Hi Axel, Chandi,
I probably won’t have time to look into it before next week Tuesday (when I’ll be at CERN for two weeks).
That said, I do have a couple of comments from a quick inspection:
-
Something is leaking file destructors. That much is clear.
-
I thought I had that debugged and checked when I wrote the class, but I’m willing to look again, because I’m good at making mistakes. 
A quick inspection of my code did not reveal anything (the close and shutdown are where I remembered I put them), but to be sure, I’ll have to trace it, and check that BidirMMapPipe isn’t leaking file descriptors, which requires time…
I also remember testing the code with 1024 open pipes when I wrote it (i.e. 2048 file descriptors), and did not run into trouble on the file descriptor front. (I could not go higher because I’d run out of process table entries with so many forked off child processes at the time…)
-
A general remark about resource leaks: Just because BidirMMapPipe throws the exception does not mean that BidirMMapPipe is necessarily the offender that’s leaking the resource in question. It’s similar to a memory leak: When you have a memory leak, the out-of-memory condition does not neccessarily hit in the code leaking memory, it can hit any code allocating memory. It literally can hit anywhere, and memory allocations are frequent. For file descriptors, the story is very much the same. Just because BidirMMapPipe is being told by the OS that we’ve run out of file descriptors, doesn’t mean that BidirMMapPipe is leaking them.
-
Have you checked that you make RooFit give up its resources at the end of the loop, and that you close all files you open in that loop? I’ve had a quick look through your massfit.cc file, and I see plenty of pointers, with no clear concept of object ownership, and virtually no explicit or implicit cleanup.
My guess would be that EffFile is not closed properly (opened on line 122 or so)…
(Or it could be that you or RooFit leaks a RooFit object that holds a BidirMMapPipe internally - then we’d be in much the same situation, without BidirMMapPipe being responsible.)

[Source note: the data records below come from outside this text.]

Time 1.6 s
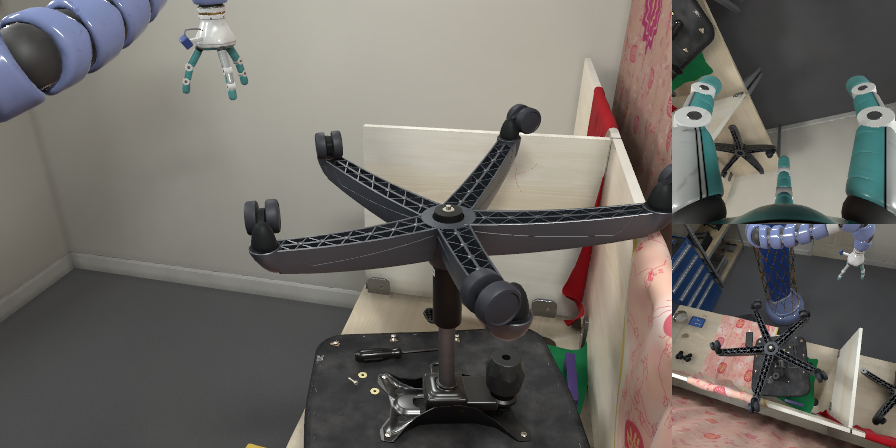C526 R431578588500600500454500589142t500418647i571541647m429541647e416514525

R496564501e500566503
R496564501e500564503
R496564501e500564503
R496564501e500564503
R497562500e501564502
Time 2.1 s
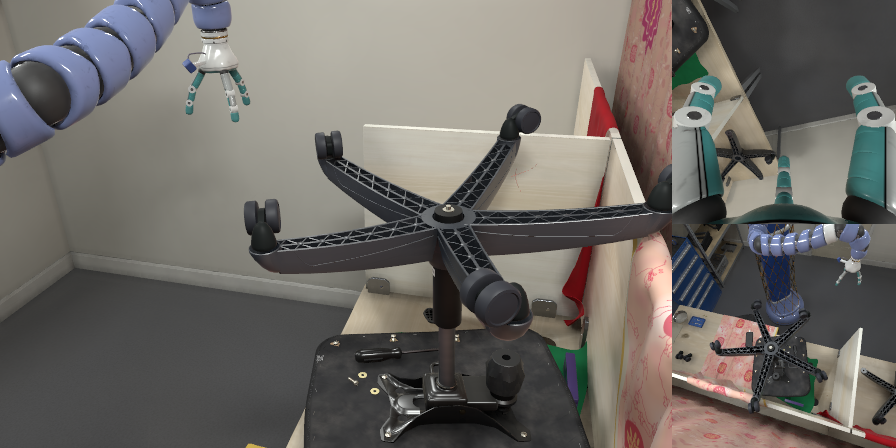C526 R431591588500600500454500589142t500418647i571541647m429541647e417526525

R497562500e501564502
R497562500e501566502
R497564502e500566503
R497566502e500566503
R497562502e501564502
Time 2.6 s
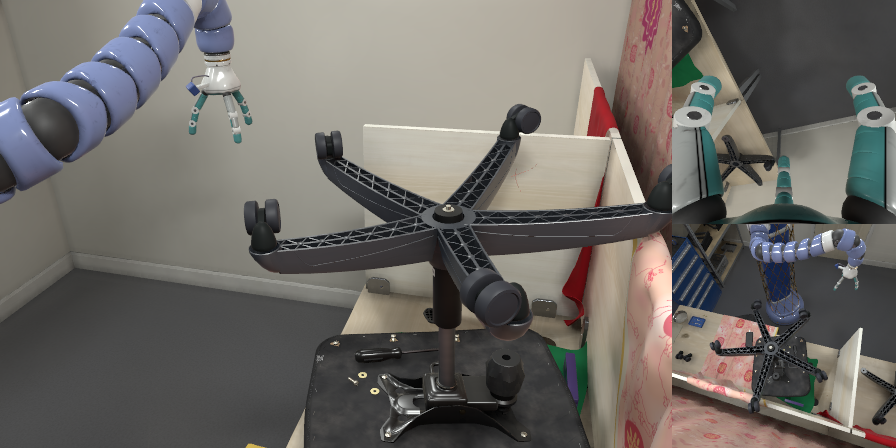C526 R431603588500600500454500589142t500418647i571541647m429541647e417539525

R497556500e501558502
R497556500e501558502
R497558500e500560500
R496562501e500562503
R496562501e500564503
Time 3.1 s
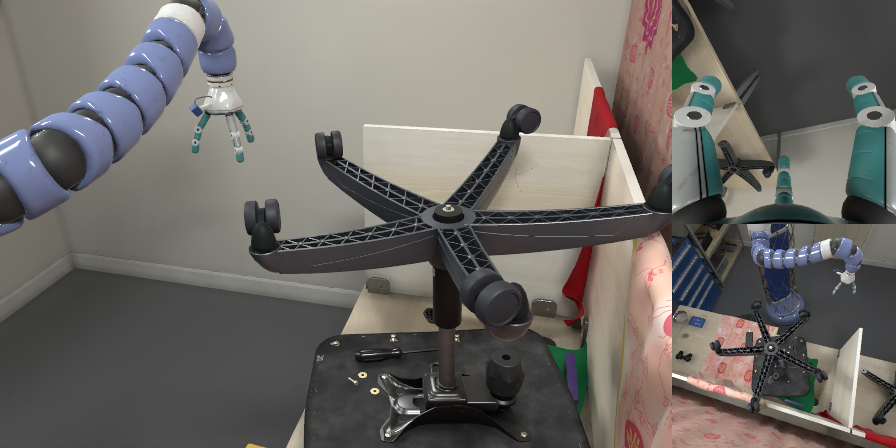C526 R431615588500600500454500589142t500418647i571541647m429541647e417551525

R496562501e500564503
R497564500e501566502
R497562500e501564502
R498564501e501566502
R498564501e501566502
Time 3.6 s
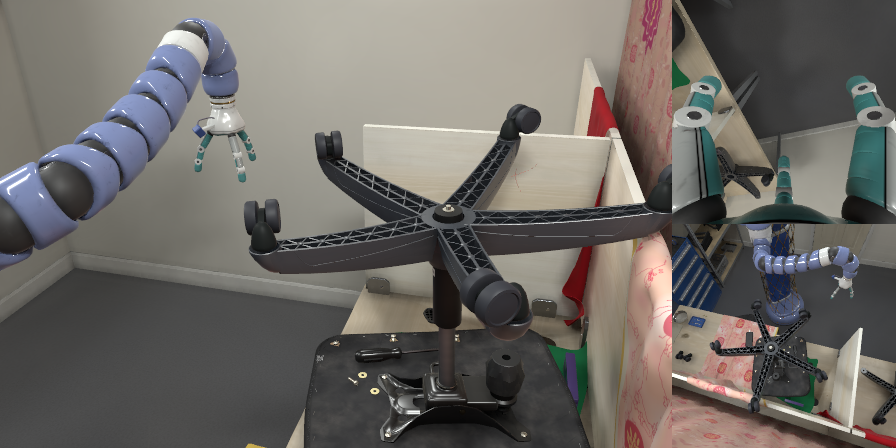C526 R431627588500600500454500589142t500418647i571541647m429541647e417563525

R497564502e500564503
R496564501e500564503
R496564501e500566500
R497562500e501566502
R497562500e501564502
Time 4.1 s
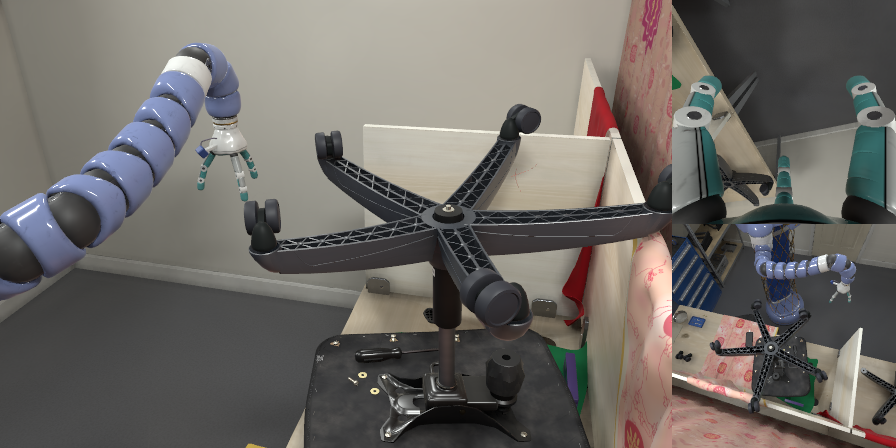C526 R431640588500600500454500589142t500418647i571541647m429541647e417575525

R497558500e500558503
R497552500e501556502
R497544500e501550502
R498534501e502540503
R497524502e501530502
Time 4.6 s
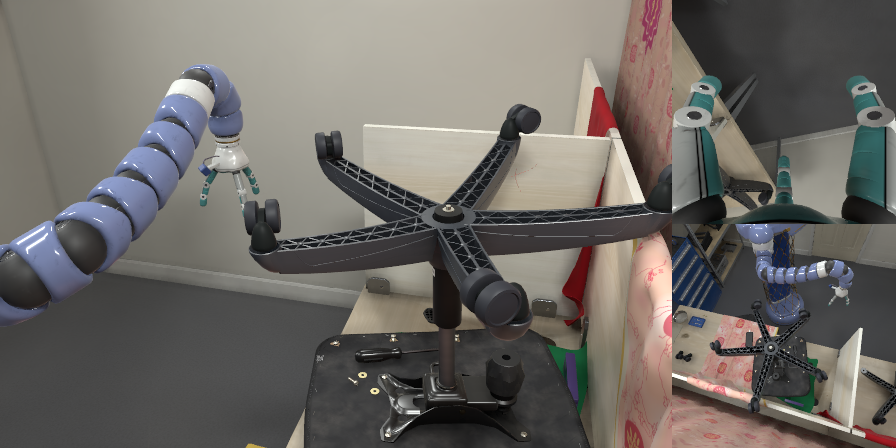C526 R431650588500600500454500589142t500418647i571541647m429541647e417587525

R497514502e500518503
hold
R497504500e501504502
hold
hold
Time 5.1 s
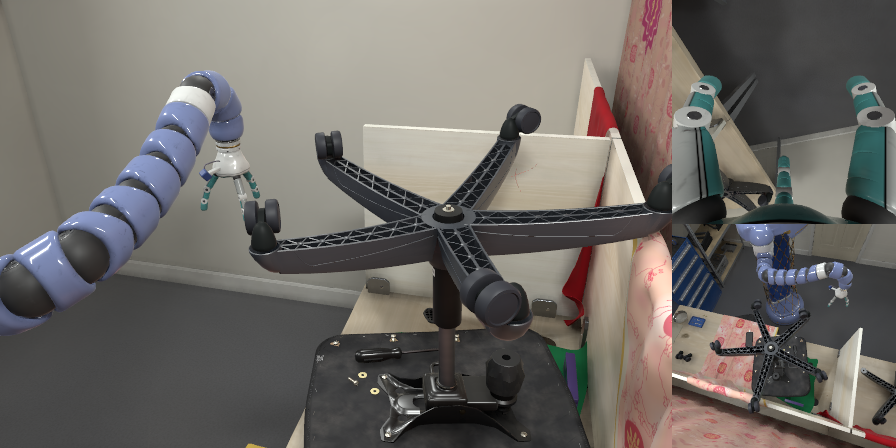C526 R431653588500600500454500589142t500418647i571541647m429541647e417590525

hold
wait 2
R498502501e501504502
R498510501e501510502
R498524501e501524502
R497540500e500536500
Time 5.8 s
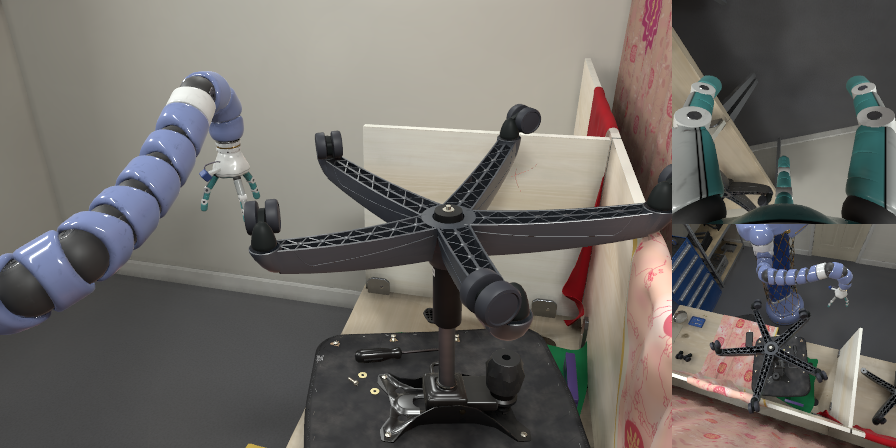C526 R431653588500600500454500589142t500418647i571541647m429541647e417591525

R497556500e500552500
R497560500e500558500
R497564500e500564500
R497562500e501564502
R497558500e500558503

[Okay, rant of a fellow leak hunter begins - don’t take it personally, it’s gotten a bit longish because I’ve been in similar situations myself, and have a bit of experience on just how frustrating resource leaks can be… Maybe there’s something useful in there for you…]
My first order of business is usually to check my code to see that every new is paired with a delete, and every TFile::Open with a Close.
Also, one needs to worry about methods returning pointers (or taking pointers as arguments), since that can mean obtaining or transferring object ownership, and that means the responsibility to free things when you’re done can move from ROOT to you (or from your code to ROOT if you transfer ownership)…
I know it’s a pain, especially since the documentation is usually silent about the ownership transfer. I usually have to inspect the sources of the method I’m calling to know when I get or transfer object ownership. I’m not just saying that to make the bug report go away…
I’ve spent months getting complex fits to not run out of memory, so I know just how frustrating that experience can be. The trouble is that much of the code in ROOT and RooFit was written before things like shared_ptr or unique_ptr were invented (and RAII still seems to be undervalued and misunderstood by large parts of HEP users), so resource management is a pain.
[Rant ends - sorry for the noise…
]
If EffFile above is not the offender, please let me know, and I’ll have a detailed look in BidirMMapPipe next week. But I suspect that your problem stems from the general “leakiness” of the code inside your loop.
Cheers, and let me know how this turns out,
Manuel